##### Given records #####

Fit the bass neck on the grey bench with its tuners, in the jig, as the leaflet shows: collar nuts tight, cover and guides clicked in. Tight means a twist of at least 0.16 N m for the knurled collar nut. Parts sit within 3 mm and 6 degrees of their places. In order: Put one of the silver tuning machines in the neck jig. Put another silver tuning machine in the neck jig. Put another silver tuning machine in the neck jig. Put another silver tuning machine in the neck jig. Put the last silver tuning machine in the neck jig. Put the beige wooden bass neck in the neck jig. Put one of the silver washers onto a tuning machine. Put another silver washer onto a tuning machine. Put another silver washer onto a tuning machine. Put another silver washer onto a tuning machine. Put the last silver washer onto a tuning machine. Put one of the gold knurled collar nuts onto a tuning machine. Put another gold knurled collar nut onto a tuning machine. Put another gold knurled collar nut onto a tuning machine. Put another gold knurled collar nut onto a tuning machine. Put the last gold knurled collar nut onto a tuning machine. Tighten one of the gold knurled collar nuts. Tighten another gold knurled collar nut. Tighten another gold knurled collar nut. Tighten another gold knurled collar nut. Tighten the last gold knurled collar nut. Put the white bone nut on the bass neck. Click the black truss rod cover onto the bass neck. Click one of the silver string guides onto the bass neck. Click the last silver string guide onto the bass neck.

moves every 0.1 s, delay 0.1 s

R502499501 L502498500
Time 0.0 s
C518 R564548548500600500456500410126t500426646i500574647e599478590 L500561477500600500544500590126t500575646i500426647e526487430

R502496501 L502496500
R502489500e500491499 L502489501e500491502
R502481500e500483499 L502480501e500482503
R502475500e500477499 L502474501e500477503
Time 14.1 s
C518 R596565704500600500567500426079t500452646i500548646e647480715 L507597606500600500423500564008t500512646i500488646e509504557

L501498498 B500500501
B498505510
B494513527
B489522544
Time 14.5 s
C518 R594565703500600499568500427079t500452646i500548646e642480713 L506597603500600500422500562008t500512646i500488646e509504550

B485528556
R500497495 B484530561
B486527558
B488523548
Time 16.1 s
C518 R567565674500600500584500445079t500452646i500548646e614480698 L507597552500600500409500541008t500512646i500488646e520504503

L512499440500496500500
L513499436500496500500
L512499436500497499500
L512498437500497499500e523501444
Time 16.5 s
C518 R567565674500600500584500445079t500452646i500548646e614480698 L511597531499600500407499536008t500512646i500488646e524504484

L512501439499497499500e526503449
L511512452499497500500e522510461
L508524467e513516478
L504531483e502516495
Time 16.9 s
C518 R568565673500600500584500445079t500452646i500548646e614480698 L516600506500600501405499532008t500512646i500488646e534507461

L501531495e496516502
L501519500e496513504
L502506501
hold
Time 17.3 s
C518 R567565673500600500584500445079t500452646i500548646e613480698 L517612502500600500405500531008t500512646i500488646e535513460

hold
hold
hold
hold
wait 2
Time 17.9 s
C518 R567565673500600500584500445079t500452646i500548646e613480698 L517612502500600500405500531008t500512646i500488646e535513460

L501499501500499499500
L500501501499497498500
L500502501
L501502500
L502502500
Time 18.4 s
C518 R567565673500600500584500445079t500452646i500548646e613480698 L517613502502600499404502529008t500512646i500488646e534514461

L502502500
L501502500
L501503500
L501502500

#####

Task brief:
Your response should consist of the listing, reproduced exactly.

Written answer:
Fit the bass neck on the grey bench with its tuners, in the jig, as the leaflet shows: collar nuts tight, cover and guides clicked in. Tight means a twist of at least 0.16 N m for the knurled collar nut. Parts sit within 3 mm and 6 degrees of their places. In order: Put one of the silver tuning machines in the neck jig. Put another silver tuning machine in the neck jig. Put another silver tuning machine in the neck jig. Put another silver tuning machine in the neck jig. Put the last silver tuning machine in the neck jig. Put the beige wooden bass neck in the neck jig. Put one of the silver washers onto a tuning machine. Put another silver washer onto a tuning machine. Put another silver washer onto a tuning machine. Put another silver washer onto a tuning machine. Put the last silver washer onto a tuning machine. Put one of the gold knurled collar nuts onto a tuning machine. Put another gold knurled collar nut onto a tuning machine. Put another gold knurled collar nut onto a tuning machine. Put another gold knurled collar nut onto a tuning machine. Put the last gold knurled collar nut onto a tuning machine. Tighten one of the gold knurled collar nuts. Tighten another gold knurled collar nut. Tighten another gold knurled collar nut. Tighten another gold knurled collar nut. Tighten the last gold knurled collar nut. Put the white bone nut on the bass neck. Click the black truss rod cover onto the bass neck. Click one of the silver string guides onto the bass neck. Click the last silver string guide onto the bass neck.

moves every 0.1 s, delay 0.1 s

R502499501 L502498500
Time 0.0 s
C518 R564548548500600500456500410126t500426646i500574647e599478590 L500561477500600500544500590126t500575646i500426647e526487430

R502496501 L502496500
R502489500e500491499 L502489501e500491502
R502481500e500483499 L502480501e500482503
R502475500e500477499 L502474501e500477503
Time 14.1 s
C518 R596565704500600500567500426079t500452646i500548646e647480715 L507597606500600500423500564008t500512646i500488646e509504557

L501498498 B500500501
B498505510
B494513527
B489522544
Time 14.5 s
C518 R594565703500600499568500427079t500452646i500548646e642480713 L506597603500600500422500562008t500512646i500488646e509504550

B485528556
R500497495 B484530561
B486527558
B488523548
Time 16.1 s
C518 R567565674500600500584500445079t500452646i500548646e614480698 L507597552500600500409500541008t500512646i500488646e520504503

L512499440500496500500
L513499436500496500500
L512499436500497499500
L512498437500497499500e523501444
Time 16.5 s
C518 R567565674500600500584500445079t500452646i500548646e614480698 L511597531499600500407499536008t500512646i500488646e524504484

L512501439499497499500e526503449
L511512452499497500500e522510461
L508524467e513516478
L504531483e502516495
Time 16.9 s
C518 R568565673500600500584500445079t500452646i500548646e614480698 L516600506500600501405499532008t500512646i500488646e534507461

L501531495e496516502
L501519500e496513504
L502506501
hold
Time 17.3 s
C518 R567565673500600500584500445079t500452646i500548646e613480698 L517612502500600500405500531008t500512646i500488646e535513460

hold
hold
hold
hold
wait 2
Time 17.9 s
C518 R567565673500600500584500445079t500452646i500548646e613480698 L517612502500600500405500531008t500512646i500488646e535513460

L501499501500499499500
L500501501499497498500
L500502501
L501502500
L502502500
Time 18.4 s
C518 R567565673500600500584500445079t500452646i500548646e613480698 L517613502502600499404502529008t500512646i500488646e534514461

L502502500
L501502500
L501503500
L501502500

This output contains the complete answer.